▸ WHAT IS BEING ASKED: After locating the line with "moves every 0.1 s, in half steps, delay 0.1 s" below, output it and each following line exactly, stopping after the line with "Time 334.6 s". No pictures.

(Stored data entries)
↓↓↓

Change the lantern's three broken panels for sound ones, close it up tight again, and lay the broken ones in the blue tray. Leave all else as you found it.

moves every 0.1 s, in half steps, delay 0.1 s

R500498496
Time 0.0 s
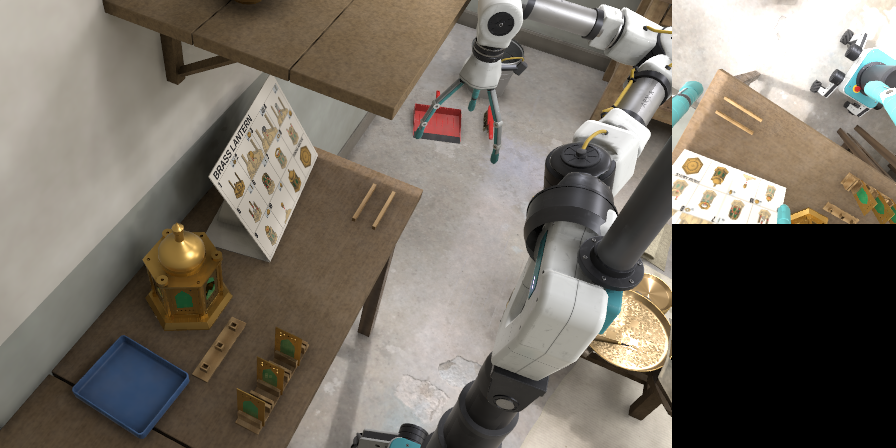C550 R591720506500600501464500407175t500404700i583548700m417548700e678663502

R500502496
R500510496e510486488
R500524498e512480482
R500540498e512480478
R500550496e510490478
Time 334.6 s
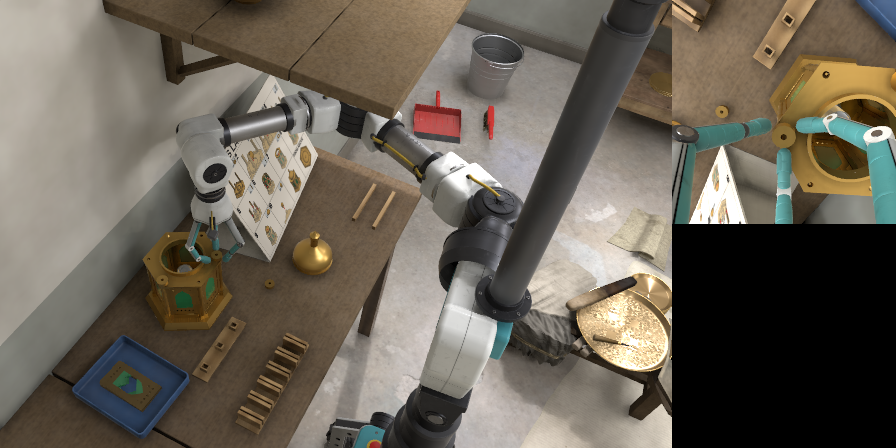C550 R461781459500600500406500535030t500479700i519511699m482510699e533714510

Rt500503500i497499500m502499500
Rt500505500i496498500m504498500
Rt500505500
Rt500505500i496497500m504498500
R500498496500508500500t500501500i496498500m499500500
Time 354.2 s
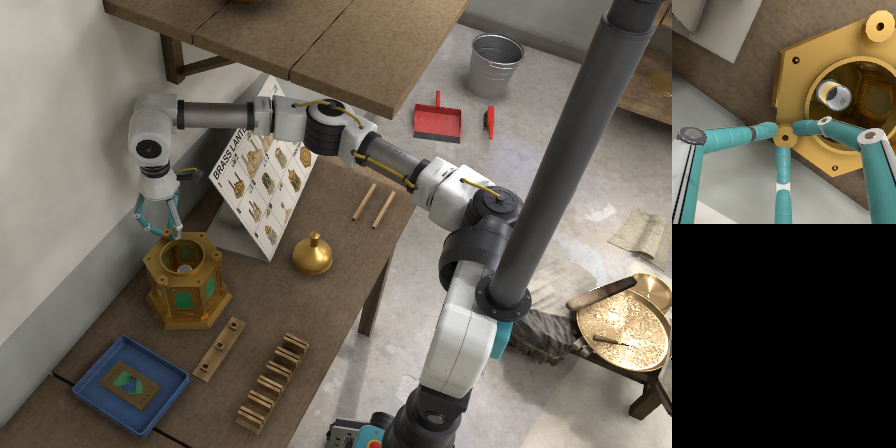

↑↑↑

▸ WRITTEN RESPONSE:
moves every 0.1 s, in half steps, delay 0.1 s

R500498496
Time 0.0 s
C550 R591720506500600501464500407175t500404700i583548700m417548700e678663502

R500502496
R500510496e510486488
R500524498e512480482
R500540498e512480478
R500550496e510490478
Time 334.6 s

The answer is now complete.